Talis V L, Kazennikov O V, Castellote J M, Grishin A A, Ioffe M E
Institute for Information Transmission Problems, Russian Academy of Science, Moscow, Russian Federation,
Exp Brain Res. 2014 Mar;232(3):803-10. doi: 10.1007/s00221-013-3789-5. Epub 2013 Dec 6.
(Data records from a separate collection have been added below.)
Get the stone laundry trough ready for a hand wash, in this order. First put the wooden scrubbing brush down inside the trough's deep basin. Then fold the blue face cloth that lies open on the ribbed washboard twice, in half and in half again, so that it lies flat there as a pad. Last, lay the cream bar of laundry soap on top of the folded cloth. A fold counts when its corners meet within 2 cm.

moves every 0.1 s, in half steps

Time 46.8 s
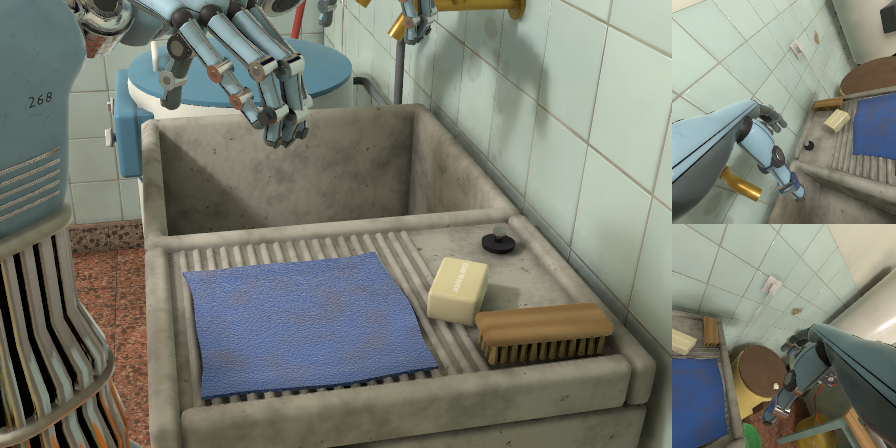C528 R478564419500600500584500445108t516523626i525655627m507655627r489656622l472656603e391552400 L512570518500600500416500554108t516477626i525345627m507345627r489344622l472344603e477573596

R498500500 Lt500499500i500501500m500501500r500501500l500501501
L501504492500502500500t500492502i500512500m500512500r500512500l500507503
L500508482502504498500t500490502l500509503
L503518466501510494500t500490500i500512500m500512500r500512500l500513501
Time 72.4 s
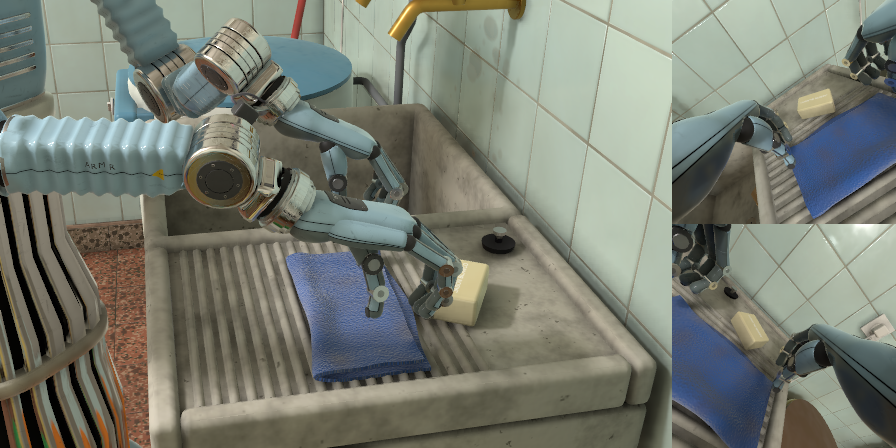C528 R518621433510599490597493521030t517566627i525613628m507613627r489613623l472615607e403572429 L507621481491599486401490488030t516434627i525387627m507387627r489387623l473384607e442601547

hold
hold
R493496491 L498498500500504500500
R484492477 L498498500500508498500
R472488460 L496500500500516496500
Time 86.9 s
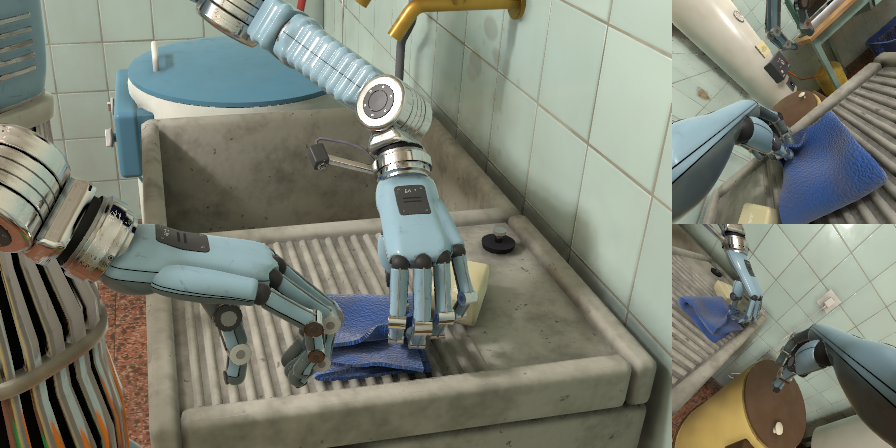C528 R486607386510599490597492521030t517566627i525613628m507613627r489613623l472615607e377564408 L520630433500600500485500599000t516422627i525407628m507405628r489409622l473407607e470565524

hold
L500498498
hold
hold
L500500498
Motor evoked potentials (MEPs) in the right first dorsal interosseous (FDI) muscle elicited by transcranial magnetic stimulation of left motor cortex were assessed in ten healthy subjects during maintenance of a fixed FDI contraction level. Subjects maintained an integrated EMG (IEMG) level with visual feedback and reproduced this level by memory afterwards in the following tasks: stationary FDI muscle contraction at the level of 40 ± 5 % of its maximum voluntary contraction (MVC; 40 % task), at the level of 20 ± 5 % MVC (20 % task), and also when 20 % MVC was preceded by either no contraction (0-20 task), by stronger muscle contraction (40-20 task) or by no contraction with a previous strong contraction (40-0-20 task). The results show that the IEMG level was within the prescribed limits when 20 and 40 % stationary tasks were executed with and without visual feedback. In 0-20, 40-20, and 40-0-20 tasks, 20 % IEMG level was precisely controlled in the presence of visual feedback, but without visual feedback the IEMG and force during 20 % IEMG maintenance were significantly higher in the 40-0-20 task than those in 0-20 and 40-20 tasks. That is, without visual feedback, there were significant variations in muscle activity due to different prehistory of contraction. In stationary tasks, MEP amplitudes in 40 % task were higher than in 20 % task. MEPs did not differ significantly during maintenance of the 20 % level in tasks with different prehistory of muscle contraction with and without visual feedback. Thus, in spite of variations in muscle background activity due to different prehistory of contraction MEPs did not vary significantly. This dissociation suggests that the voluntary maintenance of IEMG level is determined not only by cortical mechanisms, as reflected by corticospinal excitability, but also by lower levels of CNS, where afferent signals and influences from other brain structures and spinal cord are convergent.
在十名健康受试者维持固定的右手第一背侧骨间肌(FDI)收缩水平期间,评估了经颅磁刺激左侧运动皮层所诱发的右侧FDI肌肉的运动诱发电位(MEP)。受试者通过视觉反馈维持肌电图积分(IEMG)水平,并在随后的任务中凭记忆重现该水平:FDI肌肉在其最大自主收缩(MVC)的40±5%水平进行静态收缩(40%任务),在20±5%MVC水平进行静态收缩(20%任务),以及在20%MVC之前分别为无收缩(0 - 20任务)、更强的肌肉收缩(40 - 20任务)或先有一次强烈收缩后无收缩(40 - 0 - 20任务)的情况。结果表明,在有和没有视觉反馈的情况下执行20%和40%静态任务时,IEMG水平均在规定范围内。在0 - 20、40 - 20和40 - 0 - 20任务中,在有视觉反馈时,20%IEMG水平得到精确控制,但在没有视觉反馈时,40 - 0 - 20任务中20%IEMG维持期间的IEMG和力量显著高于0 - 20和40 - 20任务。也就是说,在没有视觉反馈时,由于不同的收缩既往史,肌肉活动存在显著差异。在静态任务中,40%任务中的MEP波幅高于20%任务。在有和没有视觉反馈的情况下,在不同肌肉收缩既往史的任务中维持20%水平期间,MEP没有显著差异。因此,尽管由于不同的收缩既往史肌肉背景活动存在差异,但MEP没有显著变化。这种分离表明,IEMG水平的自主维持不仅由皮质机制决定,如皮质脊髓兴奋性所反映的那样,还由中枢神经系统的较低水平决定,在这些较低水平中,传入信号以及来自其他脑结构和脊髓的影响相互汇聚。